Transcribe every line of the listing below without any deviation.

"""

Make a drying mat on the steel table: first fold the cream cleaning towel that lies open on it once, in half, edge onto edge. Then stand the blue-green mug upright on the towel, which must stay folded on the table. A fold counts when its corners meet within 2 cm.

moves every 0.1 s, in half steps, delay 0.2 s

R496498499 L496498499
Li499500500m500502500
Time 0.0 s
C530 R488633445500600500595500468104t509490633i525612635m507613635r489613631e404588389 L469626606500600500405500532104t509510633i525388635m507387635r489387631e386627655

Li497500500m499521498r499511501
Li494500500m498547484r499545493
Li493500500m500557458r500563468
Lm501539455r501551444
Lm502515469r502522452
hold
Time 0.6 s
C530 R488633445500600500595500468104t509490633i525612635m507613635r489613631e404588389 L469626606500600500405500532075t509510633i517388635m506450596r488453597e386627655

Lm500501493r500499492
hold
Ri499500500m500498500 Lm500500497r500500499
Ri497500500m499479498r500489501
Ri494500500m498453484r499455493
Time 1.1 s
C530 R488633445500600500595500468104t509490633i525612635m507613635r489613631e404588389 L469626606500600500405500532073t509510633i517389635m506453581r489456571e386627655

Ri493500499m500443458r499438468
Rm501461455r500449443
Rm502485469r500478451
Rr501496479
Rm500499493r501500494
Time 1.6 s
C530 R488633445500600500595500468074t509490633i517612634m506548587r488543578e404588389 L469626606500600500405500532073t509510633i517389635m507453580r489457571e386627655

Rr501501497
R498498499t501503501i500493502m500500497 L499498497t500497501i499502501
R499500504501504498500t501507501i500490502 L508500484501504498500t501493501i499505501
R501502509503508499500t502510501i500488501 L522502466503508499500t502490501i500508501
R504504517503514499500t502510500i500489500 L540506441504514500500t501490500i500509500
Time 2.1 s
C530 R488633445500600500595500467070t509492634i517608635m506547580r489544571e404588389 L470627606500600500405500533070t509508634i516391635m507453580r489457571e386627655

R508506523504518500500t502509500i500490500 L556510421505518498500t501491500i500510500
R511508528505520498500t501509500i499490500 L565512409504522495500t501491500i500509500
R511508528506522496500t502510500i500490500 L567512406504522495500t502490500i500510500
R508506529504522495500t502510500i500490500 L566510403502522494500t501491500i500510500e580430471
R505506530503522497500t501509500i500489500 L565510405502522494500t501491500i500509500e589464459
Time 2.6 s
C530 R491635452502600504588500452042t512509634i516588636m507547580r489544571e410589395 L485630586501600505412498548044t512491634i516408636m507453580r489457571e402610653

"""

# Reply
Make a drying mat on the steel table: first fold the cream cleaning towel that lies open on it once, in half, edge onto edge. Then stand the blue-green mug upright on the towel, which must stay folded on the table. A fold counts when its corners meet within 2 cm.

moves every 0.1 s, in half steps, delay 0.2 s

R496498499 L496498499
Li499500500m500502500
Time 0.0 s
C530 R488633445500600500595500468104t509490633i525612635m507613635r489613631e404588389 L469626606500600500405500532104t509510633i525388635m507387635r489387631e386627655

Li497500500m499521498r499511501
Li494500500m498547484r499545493
Li493500500m500557458r500563468
Lm501539455r501551444
Lm502515469r502522452
hold
Time 0.6 s
C530 R488633445500600500595500468104t509490633i525612635m507613635r489613631e404588389 L469626606500600500405500532075t509510633i517388635m506450596r488453597e386627655

Lm500501493r500499492
hold
Ri499500500m500498500 Lm500500497r500500499
Ri497500500m499479498r500489501
Ri494500500m498453484r499455493
Time 1.1 s
C530 R488633445500600500595500468104t509490633i525612635m507613635r489613631e404588389 L469626606500600500405500532073t509510633i517389635m506453581r489456571e386627655

Ri493500499m500443458r499438468
Rm501461455r500449443
Rm502485469r500478451
Rr501496479
Rm500499493r501500494
Time 1.6 s
C530 R488633445500600500595500468074t509490633i517612634m506548587r488543578e404588389 L469626606500600500405500532073t509510633i517389635m507453580r489457571e386627655

Rr501501497
R498498499t501503501i500493502m500500497 L499498497t500497501i499502501
R499500504501504498500t501507501i500490502 L508500484501504498500t501493501i499505501
R501502509503508499500t502510501i500488501 L522502466503508499500t502490501i500508501
R504504517503514499500t502510500i500489500 L540506441504514500500t501490500i500509500
Time 2.1 s
C530 R488633445500600500595500467070t509492634i517608635m506547580r489544571e404588389 L470627606500600500405500533070t509508634i516391635m507453580r489457571e386627655

R508506523504518500500t502509500i500490500 L556510421505518498500t501491500i500510500
R511508528505520498500t501509500i499490500 L565512409504522495500t501491500i500509500
R511508528506522496500t502510500i500490500 L567512406504522495500t502490500i500510500
R508506529504522495500t502510500i500490500 L566510403502522494500t501491500i500510500e580430471
R505506530503522497500t501509500i500489500 L565510405502522494500t501491500i500509500e589464459
Time 2.6 s
C530 R491635452502600504588500452042t512509634i516588636m507547580r489544571e410589395 L485630586501600505412498548044t512491634i516408636m507453580r489457571e402610653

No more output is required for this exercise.